Suppose that the interval $$a \leq x \leq b$$ is partitioned into three subintervals $a = a_0 \lt a_1 \lt a_2 \lt a_3 = b$ and that we have a function $$f$$ on the whole interval $$a \leq x \leq b$$ defined piecewise as three separate functions $$f_1$$, $$f_2$$, and $$f_3$$ on the three subintervals as follows:

$f(x) = \begin{cases} f_1(x), \quad & a_0 \lt x \lt a_1 \\ f_2(x), & a_1 \lt x \lt a_2 \\ f_3(x), & a_2 \lt x \lt a_3 \end{cases}.$
Also assume that each individual piece function $$f_k(x)$$ ($$k = 1, 2, 3$$) is continuous and bounded (i.e., no vertical asymptotes) on its open subinterval $$a_{k-1} \lt x \lt a_k$$, but has possible discontinuties (either jump or essential) at the subinterval endpoints.

Under the above setup, the function $$f(x)$$ can be "integrated" into an antiderivative function $$F(x)$$ on the whole interval, and moreover, the antiderivative (primitive) function will be unique if we require it to be continuous on the whole interval $$a \leq x \leq b$$ and satisfy the initial condition $$F(a) = y_0$$.

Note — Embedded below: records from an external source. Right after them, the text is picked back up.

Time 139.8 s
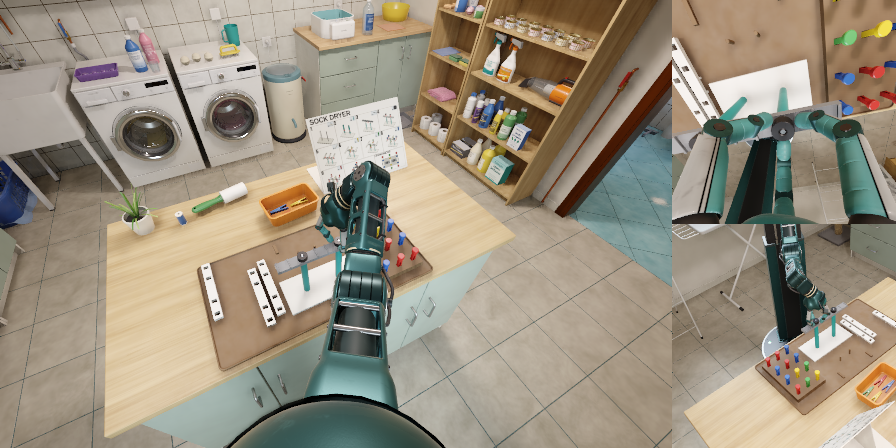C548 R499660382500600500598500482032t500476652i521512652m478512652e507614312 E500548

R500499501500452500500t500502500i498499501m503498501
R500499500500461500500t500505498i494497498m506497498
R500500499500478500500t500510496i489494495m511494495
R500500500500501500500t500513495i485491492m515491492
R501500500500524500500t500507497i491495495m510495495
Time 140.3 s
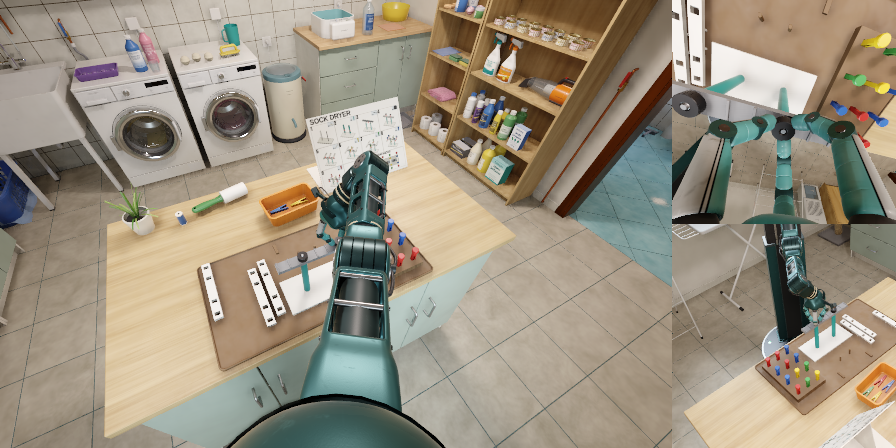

Piecewise IVP Existence-Uniqueness Theorem

If the interval $$a \leq x \leq b$$ is partitioned into $$n$$ subintervals as $$a = a_0 \lt a_1 \lt a_2 \lt \cdots \lt a_n = b$$, and if on each open subinterval $$a_{k-1} \lt x \lt a_k$$ ($$k = 1,2, \dots, n$$) we have a function-piece $$f_k$$ that is bounded and continuous on that open subinterval, then the Piecewise Initial Value Problem (Piecewise IVP)

$F'(x) = f_k(x) \quad \text{over} \quad a_{k-1} \lt x \lt a_k \quad (\text{for each }k = 1, 2, \dots, n), \qquad F(a) = y_0,$
has a unique continuous solution $$F(x)$$ over the entire interval $$a \leq x \leq b$$.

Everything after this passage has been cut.